Hi Patrick 

> Question 1:
> I would like to implement security over NT using acegi.
> I have access to the currently logged user (username, SID, 
> group names, group SIDs). So the authentication has nothing
> to do except gathering the informations (the authentication
> has been done when logging in NT). I will transform the groups
> to GrantedAuthority and set accesses on my business objects using
> these.
>
> What is the better way to do this ?
> Which interfaces do I have to implement ?

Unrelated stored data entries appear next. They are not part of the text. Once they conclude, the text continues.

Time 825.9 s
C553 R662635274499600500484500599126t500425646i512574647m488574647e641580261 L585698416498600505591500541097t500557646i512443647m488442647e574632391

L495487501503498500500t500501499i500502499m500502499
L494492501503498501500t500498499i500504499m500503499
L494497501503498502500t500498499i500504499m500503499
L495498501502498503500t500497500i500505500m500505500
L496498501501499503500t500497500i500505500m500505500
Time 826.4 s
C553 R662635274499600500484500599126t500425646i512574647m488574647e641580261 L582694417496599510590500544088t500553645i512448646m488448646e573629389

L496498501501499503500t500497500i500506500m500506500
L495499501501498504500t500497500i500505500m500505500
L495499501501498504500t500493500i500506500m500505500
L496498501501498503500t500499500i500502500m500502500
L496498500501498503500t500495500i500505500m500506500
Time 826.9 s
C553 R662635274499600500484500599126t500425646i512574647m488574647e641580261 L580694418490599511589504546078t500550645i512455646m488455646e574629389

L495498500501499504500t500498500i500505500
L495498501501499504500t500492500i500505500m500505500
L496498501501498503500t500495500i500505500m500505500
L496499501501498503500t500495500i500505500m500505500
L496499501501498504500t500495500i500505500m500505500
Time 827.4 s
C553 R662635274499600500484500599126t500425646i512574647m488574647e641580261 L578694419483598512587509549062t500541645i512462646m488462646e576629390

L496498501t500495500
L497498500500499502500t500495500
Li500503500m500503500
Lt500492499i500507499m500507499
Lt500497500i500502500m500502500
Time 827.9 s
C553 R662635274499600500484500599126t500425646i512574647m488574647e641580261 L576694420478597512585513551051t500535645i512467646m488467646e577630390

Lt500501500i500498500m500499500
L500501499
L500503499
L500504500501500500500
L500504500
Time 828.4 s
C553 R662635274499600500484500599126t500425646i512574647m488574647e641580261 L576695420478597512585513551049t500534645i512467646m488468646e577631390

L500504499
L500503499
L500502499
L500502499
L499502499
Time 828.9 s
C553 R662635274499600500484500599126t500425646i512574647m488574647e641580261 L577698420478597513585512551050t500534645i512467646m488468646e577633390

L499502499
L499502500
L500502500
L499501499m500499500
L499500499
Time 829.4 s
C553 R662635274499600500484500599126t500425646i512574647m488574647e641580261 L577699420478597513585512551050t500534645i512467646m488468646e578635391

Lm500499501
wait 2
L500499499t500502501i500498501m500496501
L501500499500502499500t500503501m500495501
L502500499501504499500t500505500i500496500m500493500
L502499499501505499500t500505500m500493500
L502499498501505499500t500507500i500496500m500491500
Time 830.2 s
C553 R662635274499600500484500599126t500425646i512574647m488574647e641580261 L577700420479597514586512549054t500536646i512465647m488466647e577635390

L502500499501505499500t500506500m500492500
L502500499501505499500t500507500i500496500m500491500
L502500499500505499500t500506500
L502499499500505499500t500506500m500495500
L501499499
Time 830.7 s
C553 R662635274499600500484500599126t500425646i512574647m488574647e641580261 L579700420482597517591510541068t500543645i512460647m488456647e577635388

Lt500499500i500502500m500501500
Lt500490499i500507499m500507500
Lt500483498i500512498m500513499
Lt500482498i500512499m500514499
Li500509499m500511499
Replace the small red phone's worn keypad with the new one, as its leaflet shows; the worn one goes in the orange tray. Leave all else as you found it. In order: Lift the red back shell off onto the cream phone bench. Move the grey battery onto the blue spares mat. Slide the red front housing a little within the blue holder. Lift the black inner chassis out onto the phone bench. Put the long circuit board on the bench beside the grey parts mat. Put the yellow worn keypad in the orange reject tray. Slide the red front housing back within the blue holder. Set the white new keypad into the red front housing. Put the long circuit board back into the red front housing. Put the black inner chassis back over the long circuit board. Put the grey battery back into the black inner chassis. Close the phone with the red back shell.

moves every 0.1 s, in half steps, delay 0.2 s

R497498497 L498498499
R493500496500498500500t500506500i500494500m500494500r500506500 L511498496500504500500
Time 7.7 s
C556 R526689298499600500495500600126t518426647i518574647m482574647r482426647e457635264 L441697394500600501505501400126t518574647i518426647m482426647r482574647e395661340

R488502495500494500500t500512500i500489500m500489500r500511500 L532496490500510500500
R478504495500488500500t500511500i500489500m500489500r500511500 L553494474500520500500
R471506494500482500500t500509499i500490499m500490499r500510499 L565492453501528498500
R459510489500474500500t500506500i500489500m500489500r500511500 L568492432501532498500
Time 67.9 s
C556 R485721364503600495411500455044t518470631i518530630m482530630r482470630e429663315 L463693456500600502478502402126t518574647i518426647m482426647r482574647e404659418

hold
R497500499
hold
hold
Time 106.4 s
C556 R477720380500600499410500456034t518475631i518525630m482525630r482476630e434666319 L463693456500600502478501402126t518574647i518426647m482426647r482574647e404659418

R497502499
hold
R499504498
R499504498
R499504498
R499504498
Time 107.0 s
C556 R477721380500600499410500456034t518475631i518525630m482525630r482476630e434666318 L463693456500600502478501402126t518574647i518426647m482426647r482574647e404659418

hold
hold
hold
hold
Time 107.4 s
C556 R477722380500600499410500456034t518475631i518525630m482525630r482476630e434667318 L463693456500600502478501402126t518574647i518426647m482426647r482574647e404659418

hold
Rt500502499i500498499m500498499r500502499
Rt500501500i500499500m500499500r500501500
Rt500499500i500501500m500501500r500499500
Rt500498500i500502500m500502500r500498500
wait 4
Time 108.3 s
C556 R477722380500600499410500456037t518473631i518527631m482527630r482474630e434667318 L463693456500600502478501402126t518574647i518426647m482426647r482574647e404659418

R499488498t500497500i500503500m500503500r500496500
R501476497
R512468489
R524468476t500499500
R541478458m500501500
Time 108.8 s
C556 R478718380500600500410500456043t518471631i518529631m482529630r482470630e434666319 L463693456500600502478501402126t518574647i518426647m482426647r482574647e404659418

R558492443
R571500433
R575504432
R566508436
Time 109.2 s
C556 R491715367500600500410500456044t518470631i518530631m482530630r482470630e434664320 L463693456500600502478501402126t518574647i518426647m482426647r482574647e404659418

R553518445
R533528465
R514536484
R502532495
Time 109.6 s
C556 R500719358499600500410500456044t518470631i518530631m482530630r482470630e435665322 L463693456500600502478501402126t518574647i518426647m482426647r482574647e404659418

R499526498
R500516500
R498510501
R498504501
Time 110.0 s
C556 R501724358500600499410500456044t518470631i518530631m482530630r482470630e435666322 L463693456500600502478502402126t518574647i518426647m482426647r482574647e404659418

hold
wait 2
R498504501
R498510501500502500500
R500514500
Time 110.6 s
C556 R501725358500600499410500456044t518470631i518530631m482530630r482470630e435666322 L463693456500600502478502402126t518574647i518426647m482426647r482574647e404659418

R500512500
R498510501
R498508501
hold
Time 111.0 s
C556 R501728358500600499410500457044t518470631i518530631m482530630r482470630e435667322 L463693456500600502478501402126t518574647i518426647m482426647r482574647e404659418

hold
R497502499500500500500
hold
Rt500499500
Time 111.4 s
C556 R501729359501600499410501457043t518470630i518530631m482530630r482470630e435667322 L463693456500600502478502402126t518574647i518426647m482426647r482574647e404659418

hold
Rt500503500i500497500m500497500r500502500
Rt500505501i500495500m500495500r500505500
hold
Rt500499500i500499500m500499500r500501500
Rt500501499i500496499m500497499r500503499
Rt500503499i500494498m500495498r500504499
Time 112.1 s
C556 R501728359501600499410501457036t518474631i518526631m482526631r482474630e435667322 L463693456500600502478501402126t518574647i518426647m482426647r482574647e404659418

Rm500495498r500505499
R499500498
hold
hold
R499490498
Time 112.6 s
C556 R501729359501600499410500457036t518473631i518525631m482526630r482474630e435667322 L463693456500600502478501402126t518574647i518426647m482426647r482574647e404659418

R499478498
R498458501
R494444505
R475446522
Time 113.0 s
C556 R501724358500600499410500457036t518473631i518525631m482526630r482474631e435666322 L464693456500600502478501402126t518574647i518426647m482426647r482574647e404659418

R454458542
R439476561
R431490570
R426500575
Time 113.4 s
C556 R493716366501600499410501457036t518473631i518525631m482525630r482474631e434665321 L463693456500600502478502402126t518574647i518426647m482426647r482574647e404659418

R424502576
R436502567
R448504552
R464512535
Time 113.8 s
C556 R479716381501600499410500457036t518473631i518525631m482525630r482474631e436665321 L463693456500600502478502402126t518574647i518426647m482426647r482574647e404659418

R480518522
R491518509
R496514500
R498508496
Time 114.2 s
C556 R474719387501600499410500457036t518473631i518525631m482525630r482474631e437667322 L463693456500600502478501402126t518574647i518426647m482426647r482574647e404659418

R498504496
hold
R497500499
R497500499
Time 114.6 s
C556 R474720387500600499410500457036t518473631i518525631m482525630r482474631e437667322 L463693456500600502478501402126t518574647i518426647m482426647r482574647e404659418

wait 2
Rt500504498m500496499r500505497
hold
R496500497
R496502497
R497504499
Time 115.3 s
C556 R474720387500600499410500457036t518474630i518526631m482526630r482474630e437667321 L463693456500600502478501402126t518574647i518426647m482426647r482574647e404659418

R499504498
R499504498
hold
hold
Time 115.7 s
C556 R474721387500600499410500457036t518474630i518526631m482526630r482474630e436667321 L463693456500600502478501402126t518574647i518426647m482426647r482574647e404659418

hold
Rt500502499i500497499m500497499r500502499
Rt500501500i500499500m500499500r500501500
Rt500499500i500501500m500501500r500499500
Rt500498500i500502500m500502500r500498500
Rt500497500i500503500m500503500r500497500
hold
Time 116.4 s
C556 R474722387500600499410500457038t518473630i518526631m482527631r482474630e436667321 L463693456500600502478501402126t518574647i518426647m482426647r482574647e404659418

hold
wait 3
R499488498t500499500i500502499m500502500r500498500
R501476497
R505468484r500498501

You need to do two things:

1. Present an Authentication object in a SecureContext, which is held in the
ContextHolder. If you're accessing an existing NT user, I'm guessing this is
a Swing application rather than a webapp, so you'll need to handle this in
your application. Web applications tend to use the various packages under
net.sf.acegisecurity.ui, which allows the web server to collect
authentication details in various ways.

2. Ensure the Authentication object that was presented is valid in the
AuthenticationManager. The easiest way of doing this would be to write an
interface that implements AuthenticationManager, but you could do it at a
lower layer like AuthenticationDao or AuthenticationProvider if you prefer
(the reference documentation explains the differences). The
AuthenticationManager (or delegate) will need to throw an exception if for
some reason the Authentication object is invalid.

It's up to you at what point you collect the list of NT groups and convert
them to GrantedAuthoritys. It would perhaps be most efficient to do this
when interfacing with the NT system whilst creating the original
Authentication object. Your AuthenticationManager is then a very simple
system.

How to perform step 2 depends on your architecture. Is it a client-server,
2+ tier system, or a stand-along app? What is your risk factor?

> Question 2:
> How can I implement "dynamic" security ?
> For example to allow access to the owner of an object (owner is dynamic).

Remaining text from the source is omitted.